Alla fine di una buona saga si rimane con la sensazione di conoscere la famiglia da generazioni

Le Hawaii, dopotutto, non sono un grande Stato e le generazioni delle diverse famiglie si susseguono incrociandosi continuamente finché tutti diventano eredi di tutti e la terra ritorna a essere un bene comune. Hemmings, nel 2007 ha scritto Paradiso amaro (Newton Compton, 2012 tradotto da Paolo Falcone) — che in inglese ha il titolo decisamente più evocativo The Descendants, adattato per il cinema nel 2011 da Alexander Payne, aggiudicandosi l’Oscar per la migliore sceneggiatura non originale su cinque nomination e condannando per sempre le copertine dell’edizione italiana del romanzo a portare il volto di George Clooney — e che segue le vicende di Matt King (anche King è un cognome tipico, proviene dai primi coloni), pronipote di missionari progressisti sbarcati agli albori della dinastia Kamehameha e presto entrati nelle grazie della famiglia reale — uno di loro avrebbe persino sposato una principessa, lasciando a Matt, quasi due secoli dopo, uno dei patrimoni terrieri più importanti delle isole e tutto il peso di una posizione sociale ingombrante.
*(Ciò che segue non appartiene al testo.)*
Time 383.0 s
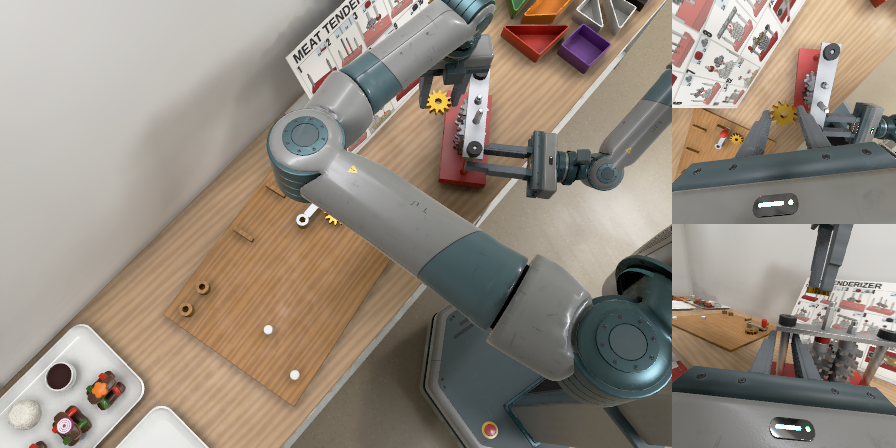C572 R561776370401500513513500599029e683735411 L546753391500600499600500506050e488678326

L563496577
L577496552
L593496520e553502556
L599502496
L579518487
Conosciuto da tutti, amato da tutti e da tutti giudicato senza pietà.

Va bene, questa non è propriamente una saga familiare quanto piuttosto il percorso di un nucleo sull’orlo del dramma, ma l’abilità di Hemmings sta nello scaricare sulle spalle del suo protagonista tutto il peso di un’eredità pesante, oltre all’incombenza di doverlo un giorno rovesciare sui suoi figli, che di principesse e missionari non hanno mai sentito parlare. È come se avesse preso una saga bicentenaria e avesse deciso di raccontarne solo l’ultima parte, mettendo i King di fronte alla perdita della madre, come se avesse raccolto l’intera storia delle Hawaii e l’avesse fatta confluire in un unica, piccola, vicenda, senza risparmiarsi i guai del trascorso. L’albero genealogico c’è, non nella prima pagina ma tra le righe di tutto il romanzo.

Quella delle saghe è una perversione, dicevo, e una costante della letteratura mondiale. Ogni scrittore ha un’eredità, che sia piccola o grande, che sia quella di una famiglia girovaga e di una giovinezza passata a collezionare idee per l’Europa e a mescolarle alla tradizione ebraica, oppure la mastodontica tradizione delle isole presa tutta assieme. Che sia, come è stato per Philip Roth, la mano sulla testa di un padre incombente come l’Hermann di Patrimonio (Einaudi, 2007 tradotto da Vincenzo Mantovani), oppure i destini letterari dei fratelli Singer — di cui scrivevo qui — lasciati a popolare romanzi grandiosi come La famiglia Karnowski, I fratelli Ashkenazi o La famiglia Moskat. Le storie famigliari sono storie e come tali meritano di essere trattate. Vanno esplorate, sviscerate della loro essenza e condotte alla riscoperta del passato, per quanto scomoda e dolorosa questa operazione possa diventare. L’eredità letteraria si compone di milioni di pagine, che prese tutte insieme raccontano la storia dell’umanità.